# How do you solve the standard form of an ellipse given Foci: (0, -3) , (0, 3) Vertices: (0, -4), (0, 4)?

Oct 24, 2016

${x}^{2} / 7 + {y}^{2} / 16 = 1$

#### Explanation:

${f}_{1} : \left(0 , - 3\right)$

${f}_{2} : \left(0 , 3\right)$

${V}_{1} : \left(0 , - 4\right)$

${V}_{2} : \left(0 , 4\right)$

Distance ${D}_{f}$ between foci $\implies 2 c$
Distance ${D}_{V}$ between vertices $\implies 2 a$

$D = \sqrt{{\left({x}_{1} - {x}_{2}\right)}^{2} + {\left({y}_{1} - {y}_{2}\right)}^{2}}$

${D}_{f} = \sqrt{{\left(0 - 0\right)}^{2} + {\left(- 3 - 3\right)}^{2}}$
$\implies {D}_{f} = \sqrt{- {6}^{2}} = 6$
$\implies c = 3$

${D}_{V} = \sqrt{{\left(0 - 0\right)}^{2} + {\left(- 4 - 4\right)}^{2}}$
$\implies {D}_{V} = \sqrt{- {8}^{2}} = 8$
$\implies a = 4$

${c}^{2} = {a}^{2} - {b}^{2}$
$\implies {b}^{2} = {a}^{2} - {c}^{2}$

${b}^{2} = {4}^{2} - {3}^{2}$
${b}^{2} = 16 - 9 = 7$

$\implies b = \sqrt{7}$

Midpoint $M$ between the foci and/or vertices $\implies$ center $C : \left(h , k\right)$ of the ellipse

$M : \left(\frac{{x}_{1} + {x}_{2}}{2} , \frac{{y}_{1} + {y}_{2}}{2}\right)$

Using either the foci or the vertices, we get

$C : \left(0 , 0\right)$

Note that between the foci and between the vertices, only the y-coordinate changes.
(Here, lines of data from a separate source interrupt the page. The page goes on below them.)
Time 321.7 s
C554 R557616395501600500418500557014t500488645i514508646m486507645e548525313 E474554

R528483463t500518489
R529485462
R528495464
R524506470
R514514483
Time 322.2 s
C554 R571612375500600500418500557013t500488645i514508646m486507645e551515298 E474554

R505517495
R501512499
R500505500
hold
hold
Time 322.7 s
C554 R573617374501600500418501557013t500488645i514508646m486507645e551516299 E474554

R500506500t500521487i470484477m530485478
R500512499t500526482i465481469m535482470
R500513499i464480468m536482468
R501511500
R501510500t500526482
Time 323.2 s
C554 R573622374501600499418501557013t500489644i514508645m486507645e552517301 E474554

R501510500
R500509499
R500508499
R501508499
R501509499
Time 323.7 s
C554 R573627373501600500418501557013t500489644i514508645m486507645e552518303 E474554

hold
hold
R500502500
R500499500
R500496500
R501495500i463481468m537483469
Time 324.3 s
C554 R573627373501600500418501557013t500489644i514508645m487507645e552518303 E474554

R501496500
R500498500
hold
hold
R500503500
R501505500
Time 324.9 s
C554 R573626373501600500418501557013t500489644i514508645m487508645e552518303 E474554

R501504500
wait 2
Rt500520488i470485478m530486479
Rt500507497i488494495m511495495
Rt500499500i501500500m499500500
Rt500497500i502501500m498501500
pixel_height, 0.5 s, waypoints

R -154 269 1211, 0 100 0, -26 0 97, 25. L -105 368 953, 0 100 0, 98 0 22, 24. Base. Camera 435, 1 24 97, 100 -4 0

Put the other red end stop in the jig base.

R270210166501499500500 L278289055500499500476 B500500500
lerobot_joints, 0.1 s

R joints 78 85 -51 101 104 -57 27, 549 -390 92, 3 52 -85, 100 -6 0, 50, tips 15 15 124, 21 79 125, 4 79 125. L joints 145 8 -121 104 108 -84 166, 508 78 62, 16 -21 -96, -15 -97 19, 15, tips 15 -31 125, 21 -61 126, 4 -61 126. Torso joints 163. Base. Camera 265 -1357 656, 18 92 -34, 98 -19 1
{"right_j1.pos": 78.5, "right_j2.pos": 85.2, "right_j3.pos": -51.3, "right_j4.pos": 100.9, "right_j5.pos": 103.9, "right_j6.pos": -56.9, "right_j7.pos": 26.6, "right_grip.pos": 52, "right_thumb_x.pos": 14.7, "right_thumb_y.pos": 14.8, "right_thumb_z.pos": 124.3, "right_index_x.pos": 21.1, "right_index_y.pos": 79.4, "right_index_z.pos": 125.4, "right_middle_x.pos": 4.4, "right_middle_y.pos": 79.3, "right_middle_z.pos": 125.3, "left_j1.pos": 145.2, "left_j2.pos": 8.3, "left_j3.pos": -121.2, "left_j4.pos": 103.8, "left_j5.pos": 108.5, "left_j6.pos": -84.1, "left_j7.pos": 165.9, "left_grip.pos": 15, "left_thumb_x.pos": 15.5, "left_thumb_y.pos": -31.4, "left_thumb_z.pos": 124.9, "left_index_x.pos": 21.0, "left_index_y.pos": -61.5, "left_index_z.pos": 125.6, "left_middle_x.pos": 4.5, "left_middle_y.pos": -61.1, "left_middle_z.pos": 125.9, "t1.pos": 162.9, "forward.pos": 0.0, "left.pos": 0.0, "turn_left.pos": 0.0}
This means the ellipse has a vertical major axis

Standard Equation of an ellipse with vertical major axis

${\left(x - h\right)}^{2} / {b}^{2} + {\left(y - k\right)}^{2} / {a}^{2} = 1$

${\left(x - 0\right)}^{2} / {\left(\sqrt{7}\right)}^{2} + {\left(y - 0\right)}^{2} / \left({4}^{2}\right) = 1$

$\implies {x}^{2} / 7 + {y}^{2} / 16 = 1$